The implications of this case are far-reaching. On a financial level, both Google and its partners, such as Apple, could face significant losses. Apple, for instance, reportedly earned around $20 billion in 2022 alone from its deal with Google to make its search engine the default on Apple devices. Losing such agreements could impact Apple’s earnings by up to 6%. For consumers, a break from Google’s default status could lead to increased competition, offering more choice and greater personalization in search experiences. At the same time, competitors could find new opportunities to challenge Google’s dominance, potentially reshaping the search and advertising markets with innovative technologies.
Beyond the immediate consequences for Google, this case represents a broader shift in how governments approach Big Tech. For Attorney General Merrick Garland, the trial is seen as a landmark victory that sends a clear message: no company is above the law. The case could pave the way for stricter enforcement of antitrust laws across the tech industry, with other giants like Apple, Amazon, and Meta likely to face increased scrutiny as regulators seek to rein in their market power.Interestingly, this is not the only legal challenge Google faces. In September 2024, the DoJ filed a separate antitrust case targeting the company’s dominance in digital advertising technology. The outcome of the current trial on search exclusivity is expected to influence this new case, further underscoring the heightened regulatory pressure on Google.

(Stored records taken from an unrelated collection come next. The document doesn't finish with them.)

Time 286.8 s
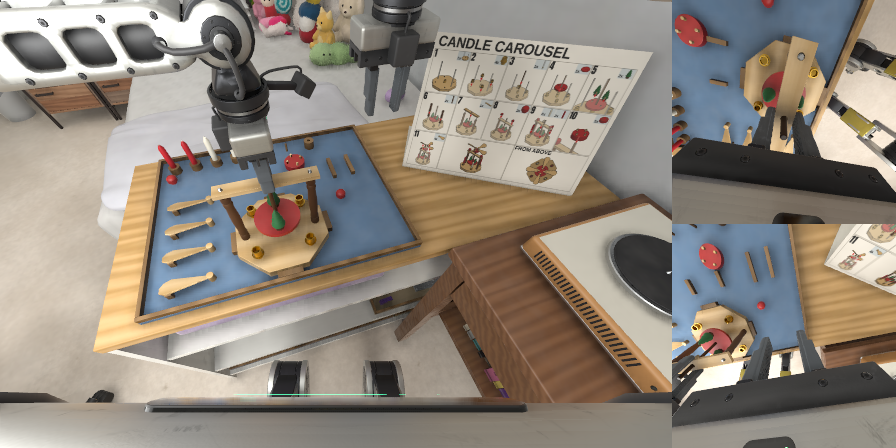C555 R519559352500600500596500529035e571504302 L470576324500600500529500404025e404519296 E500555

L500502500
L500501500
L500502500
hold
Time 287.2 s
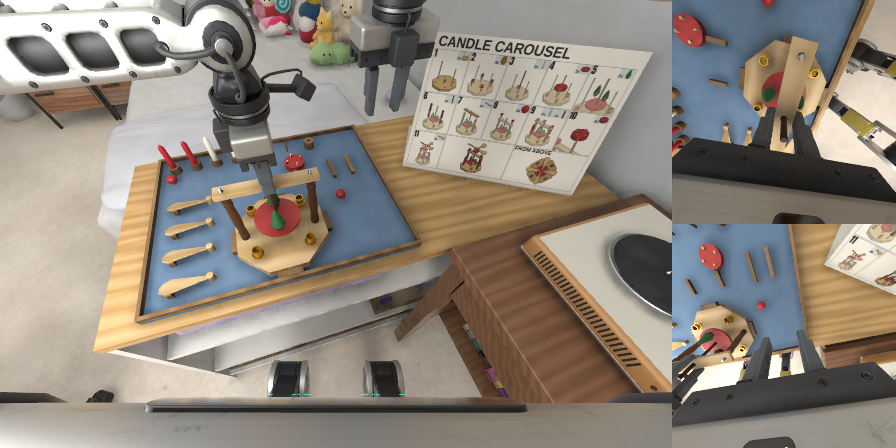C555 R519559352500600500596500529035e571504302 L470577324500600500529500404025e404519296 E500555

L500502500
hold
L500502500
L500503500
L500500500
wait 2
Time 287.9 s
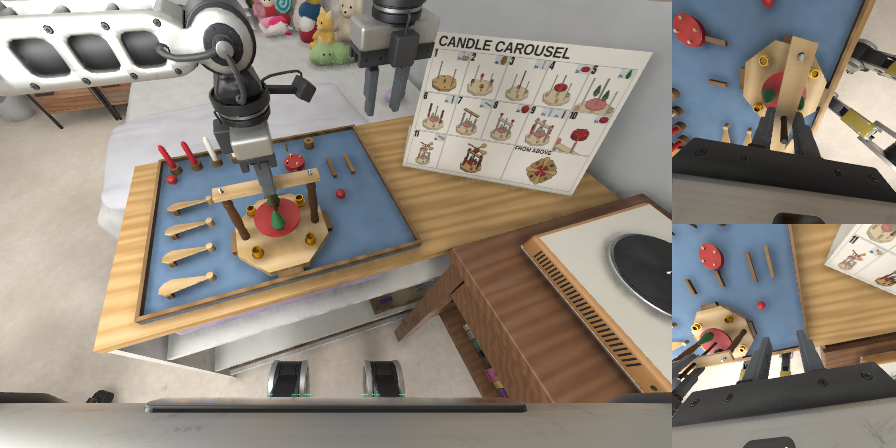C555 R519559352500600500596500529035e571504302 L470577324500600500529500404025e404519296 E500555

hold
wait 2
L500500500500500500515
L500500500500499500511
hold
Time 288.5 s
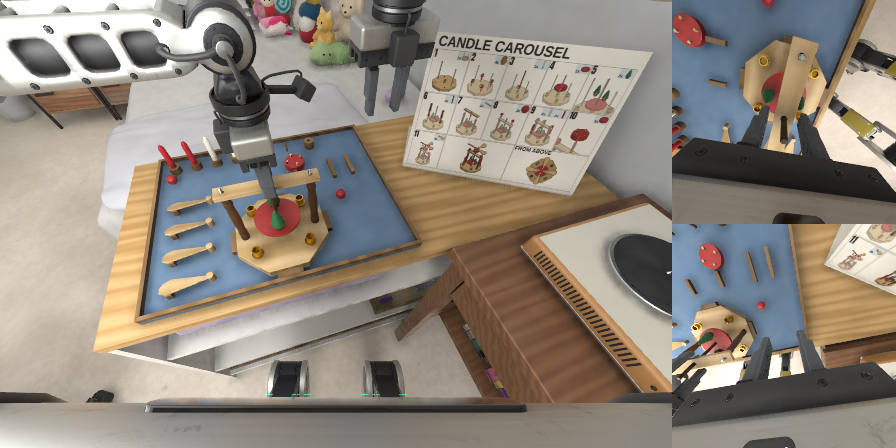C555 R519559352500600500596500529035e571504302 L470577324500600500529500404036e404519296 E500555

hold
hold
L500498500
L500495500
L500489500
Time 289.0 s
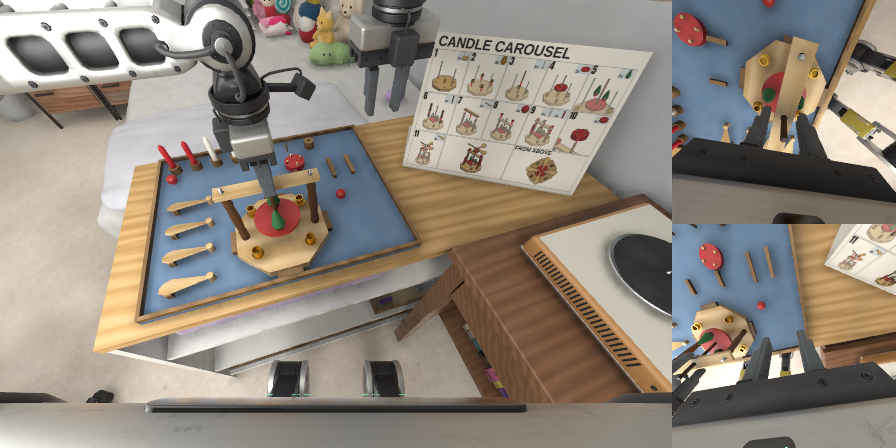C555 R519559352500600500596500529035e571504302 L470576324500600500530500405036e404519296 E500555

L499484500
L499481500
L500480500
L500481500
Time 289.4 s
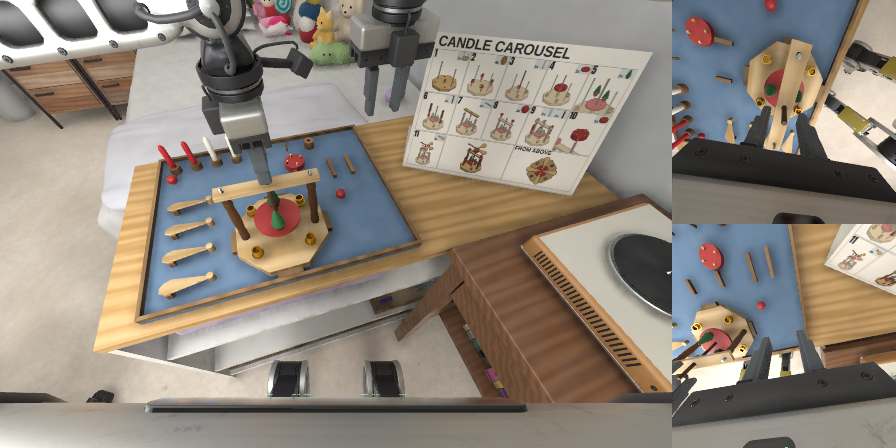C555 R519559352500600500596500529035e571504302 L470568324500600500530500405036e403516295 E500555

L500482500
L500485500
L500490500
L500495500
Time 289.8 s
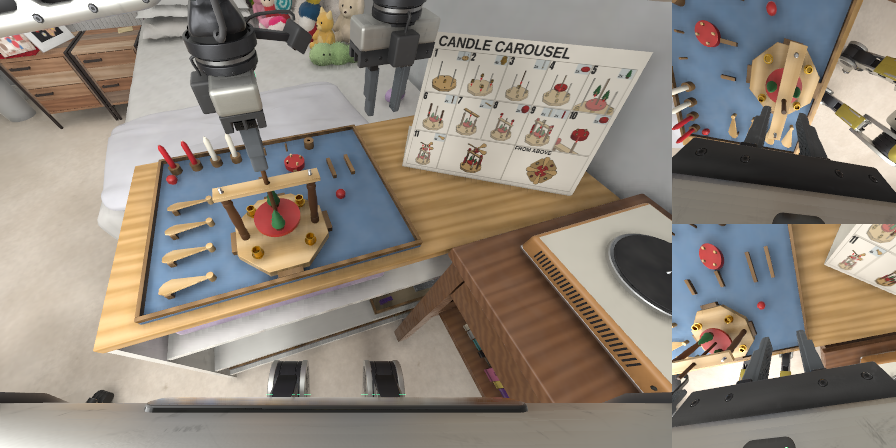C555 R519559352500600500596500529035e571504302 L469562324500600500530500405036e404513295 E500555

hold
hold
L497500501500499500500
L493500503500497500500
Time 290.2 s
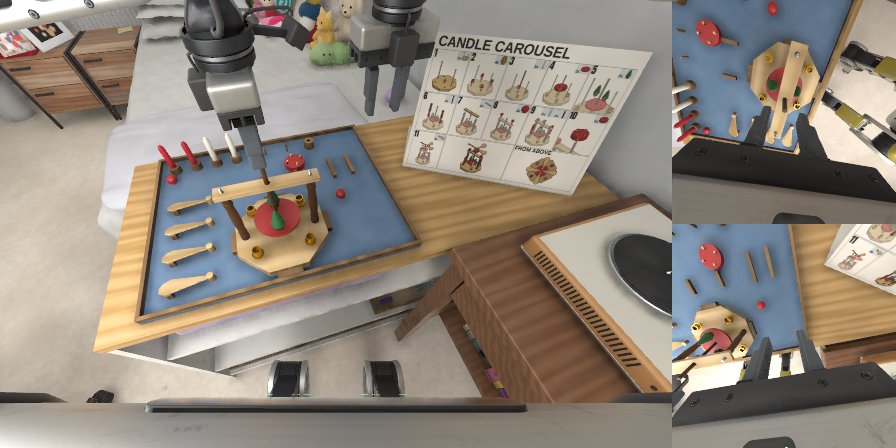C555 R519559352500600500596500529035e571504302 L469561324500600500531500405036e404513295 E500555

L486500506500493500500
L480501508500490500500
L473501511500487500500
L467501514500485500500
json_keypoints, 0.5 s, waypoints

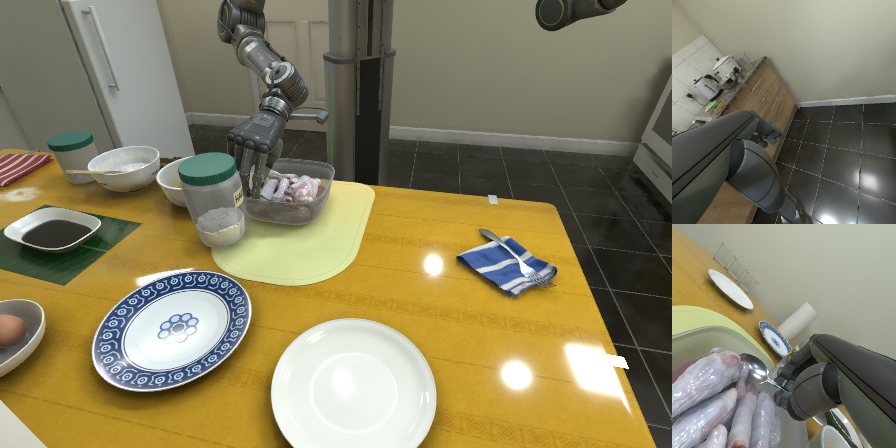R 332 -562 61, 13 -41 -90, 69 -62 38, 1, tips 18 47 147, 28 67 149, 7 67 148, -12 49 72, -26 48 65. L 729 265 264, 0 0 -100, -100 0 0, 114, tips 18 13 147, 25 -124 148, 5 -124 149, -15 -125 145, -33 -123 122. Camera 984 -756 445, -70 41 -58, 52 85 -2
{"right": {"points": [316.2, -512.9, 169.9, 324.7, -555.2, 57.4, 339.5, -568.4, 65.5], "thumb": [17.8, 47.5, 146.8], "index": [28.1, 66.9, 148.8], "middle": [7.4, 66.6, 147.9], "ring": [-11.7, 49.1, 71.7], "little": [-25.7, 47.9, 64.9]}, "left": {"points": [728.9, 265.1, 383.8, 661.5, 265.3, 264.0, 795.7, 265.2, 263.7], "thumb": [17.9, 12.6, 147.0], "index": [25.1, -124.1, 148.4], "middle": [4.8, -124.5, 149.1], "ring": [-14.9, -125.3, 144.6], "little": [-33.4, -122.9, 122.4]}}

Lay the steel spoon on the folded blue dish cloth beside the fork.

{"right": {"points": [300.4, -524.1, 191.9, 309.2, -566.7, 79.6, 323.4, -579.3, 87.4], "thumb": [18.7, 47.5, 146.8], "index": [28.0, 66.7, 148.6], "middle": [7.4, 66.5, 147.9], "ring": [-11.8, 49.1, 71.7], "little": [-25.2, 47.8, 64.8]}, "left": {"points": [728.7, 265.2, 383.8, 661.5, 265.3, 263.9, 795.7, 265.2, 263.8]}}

In conclusion, this case is far more than a legal battle over Google’s business practices. It marks a turning point in the regulation of digital markets and raises fundamental questions about how governments should handle the growing power of Big Tech. As the proceedings move toward the remedy phase, set for a public hearing in spring 2025, the world is watching closely. The decisions made in this case could shape not only the future of Google but also the broader dynamics of competition and innovation in the technology industry for years to come.